Molecular replacement

CCP4 provides three very useful programs for structure solution by molecular replacement. J. Navaza's AmoRe is very rapid, allowing the user to carry out multiple trials of different models and resolution ranges to maximise the possibility of finding a solution. MolRep, a more sophisticated program that utilises Maximum Likelyhood targets, is slower, but more likely to find the right answer with a poorer model. Finally R. Read’s Beast is the latest molecular replacement program, it is extremely slow and thorough but very successful, and is thus the best choice for the most challanging problems. Also supported in the department are two programs that use a different methodology: EPMR (http://www.msg.ucsf.edu/local/programs/epmr/epmr.html) uses an evolutionary search algorithm: repeated rounds optimizing rotational and translational parameters for a set of random models and discarding the poorest scorers. CoMo carries out a six-dimensional search (both rotational and translational parameters), which can be successful where more traditional methods have failed.

Density modification

The interpretability of an initial map can be improved by both solvent flattening and non-crystallographic symmetry averaging, as well as a range of less powerful techniques. CCP4 provides DM and Solomon (which has the novel 'solvent-flipping' algorithm) for this. T. Terwilliger's Resolve (http://resolve.lanl.gov/) also carries out these functions with slightly different methodology. Finally the Uppsala Software Factory (http://xray.bmc.uu.se/~gerard/manuals/) provides a number of programs to carry out these operations.

Automated building

Arp/Warp (http://www.embl-hamburg.de/ARP/) is perhaps the most famous automated building package, and the latest version (6.0), although downloaded separately, can be started from within ccp4i. Arp/warp requires resolutions in excess of 2.0Å to succeed. Those of us less fortunate can use Resolve to generate and initial chain trace, or FFFear, which uses a real space search to place stretches of idealised helix and strand in an electron density map. Those blessed with atomic resolution data will want to try the direct method structure solution available in Acorn in CCP4.

Model building

No matter how good the data, we all have to compare the model and the map sooner or later. Two programs are used for this within this department. Alwyn Jones’ O (http://www.imsb.au.dk/~mok/o/) was for many years the only widely used protein crystallography building program. It is still extremely good for model building, especially from scratch.
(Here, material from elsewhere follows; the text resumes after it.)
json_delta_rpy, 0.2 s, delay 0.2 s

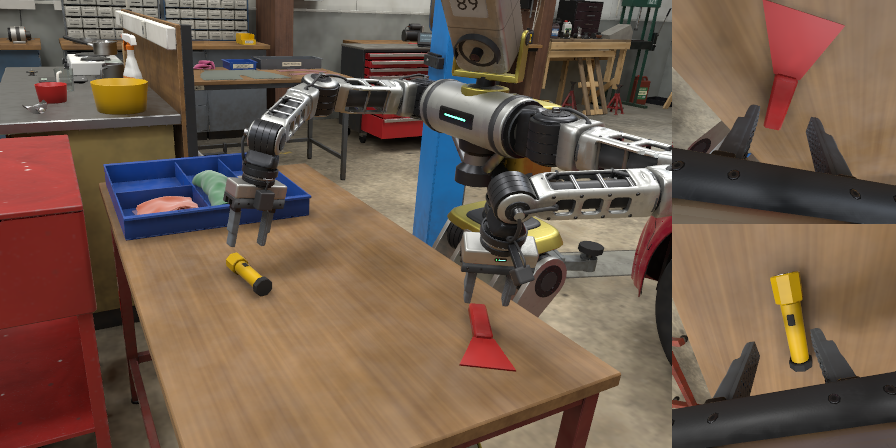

However, Duncan McRae's XtalView (http://www.scripps.edu/pub/dem-web/toc.html) is being increasingly used and is particularly good when making alterations to an existing model.

Refinement

Once a model has been built, Birkbeck supports a number of programs for refining it. CNS (http://cns.csb.yale.edu/v1.1/), with A. Brunger's simulated annealing protocols is perhaps most useful at medium to low resolution. Refmac 5, from the CCP4 suite is very efficient at slightly higher resolution, and finally where the data approach atomic resolution, then G. Sheldrick's SHELXL offers the greatest flexibility.

Model validation

It is easy to forget tools for model validation, but trying to ensure our model is as accurate and unbiased as possible is an important part of the structure solution process. Under the CCP4 suite, ProCheck and SFCheck provide a number of useful indicators.

The above is a very selective list from the vast area of protein crystallography programs available, and is biased towards those that are free of charge. However, installation of at least one program from each of the above categories should allow the user to solve their structure, without too many scenes like those in figure 2!